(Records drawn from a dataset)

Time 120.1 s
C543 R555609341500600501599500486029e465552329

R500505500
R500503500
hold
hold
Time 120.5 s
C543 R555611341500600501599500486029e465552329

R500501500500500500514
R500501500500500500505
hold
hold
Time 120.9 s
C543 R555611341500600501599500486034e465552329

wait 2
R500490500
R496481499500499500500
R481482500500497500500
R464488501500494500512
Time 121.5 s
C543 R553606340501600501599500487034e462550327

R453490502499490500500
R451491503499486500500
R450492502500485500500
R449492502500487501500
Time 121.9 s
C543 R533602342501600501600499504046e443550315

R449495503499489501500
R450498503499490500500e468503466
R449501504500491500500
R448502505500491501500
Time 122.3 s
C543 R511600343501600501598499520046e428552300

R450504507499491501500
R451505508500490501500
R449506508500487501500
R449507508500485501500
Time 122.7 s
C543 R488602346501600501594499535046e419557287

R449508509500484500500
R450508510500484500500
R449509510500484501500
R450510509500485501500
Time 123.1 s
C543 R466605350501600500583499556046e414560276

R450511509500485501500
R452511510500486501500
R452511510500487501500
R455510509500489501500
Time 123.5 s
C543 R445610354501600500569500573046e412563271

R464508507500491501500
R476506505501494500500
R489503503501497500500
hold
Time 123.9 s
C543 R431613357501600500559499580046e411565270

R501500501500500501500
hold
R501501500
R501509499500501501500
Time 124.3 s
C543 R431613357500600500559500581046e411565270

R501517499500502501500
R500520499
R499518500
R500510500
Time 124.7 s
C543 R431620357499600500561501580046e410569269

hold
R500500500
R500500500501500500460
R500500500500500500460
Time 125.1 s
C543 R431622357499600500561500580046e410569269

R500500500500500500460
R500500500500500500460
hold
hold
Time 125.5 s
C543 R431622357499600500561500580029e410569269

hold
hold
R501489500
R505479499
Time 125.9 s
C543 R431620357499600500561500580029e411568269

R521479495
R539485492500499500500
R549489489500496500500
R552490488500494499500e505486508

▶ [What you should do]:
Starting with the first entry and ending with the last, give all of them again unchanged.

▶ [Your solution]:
Time 120.1 s
C543 R555609341500600501599500486029e465552329

R500505500
R500503500
hold
hold
Time 120.5 s
C543 R555611341500600501599500486029e465552329

R500501500500500500514
R500501500500500500505
hold
hold
Time 120.9 s
C543 R555611341500600501599500486034e465552329

wait 2
R500490500
R496481499500499500500
R481482500500497500500
R464488501500494500512
Time 121.5 s
C543 R553606340501600501599500487034e462550327

R453490502499490500500
R451491503499486500500
R450492502500485500500
R449492502500487501500
Time 121.9 s
C543 R533602342501600501600499504046e443550315

R449495503499489501500
R450498503499490500500e468503466
R449501504500491500500
R448502505500491501500
Time 122.3 s
C543 R511600343501600501598499520046e428552300

R450504507499491501500
R451505508500490501500
R449506508500487501500
R449507508500485501500
Time 122.7 s
C543 R488602346501600501594499535046e419557287

R449508509500484500500
R450508510500484500500
R449509510500484501500
R450510509500485501500
Time 123.1 s
C543 R466605350501600500583499556046e414560276

R450511509500485501500
R452511510500486501500
R452511510500487501500
R455510509500489501500
Time 123.5 s
C543 R445610354501600500569500573046e412563271

R464508507500491501500
R476506505501494500500
R489503503501497500500
hold
Time 123.9 s
C543 R431613357501600500559499580046e411565270

R501500501500500501500
hold
R501501500
R501509499500501501500
Time 124.3 s
C543 R431613357500600500559500581046e411565270

R501517499500502501500
R500520499
R499518500
R500510500
Time 124.7 s
C543 R431620357499600500561501580046e410569269

hold
R500500500
R500500500501500500460
R500500500500500500460
Time 125.1 s
C543 R431622357499600500561500580046e410569269

R500500500500500500460
R500500500500500500460
hold
hold
Time 125.5 s
C543 R431622357499600500561500580029e410569269

hold
hold
R501489500
R505479499
Time 125.9 s
C543 R431620357499600500561500580029e411568269

R521479495
R539485492500499500500
R549489489500496500500
R552490488500494499500e505486508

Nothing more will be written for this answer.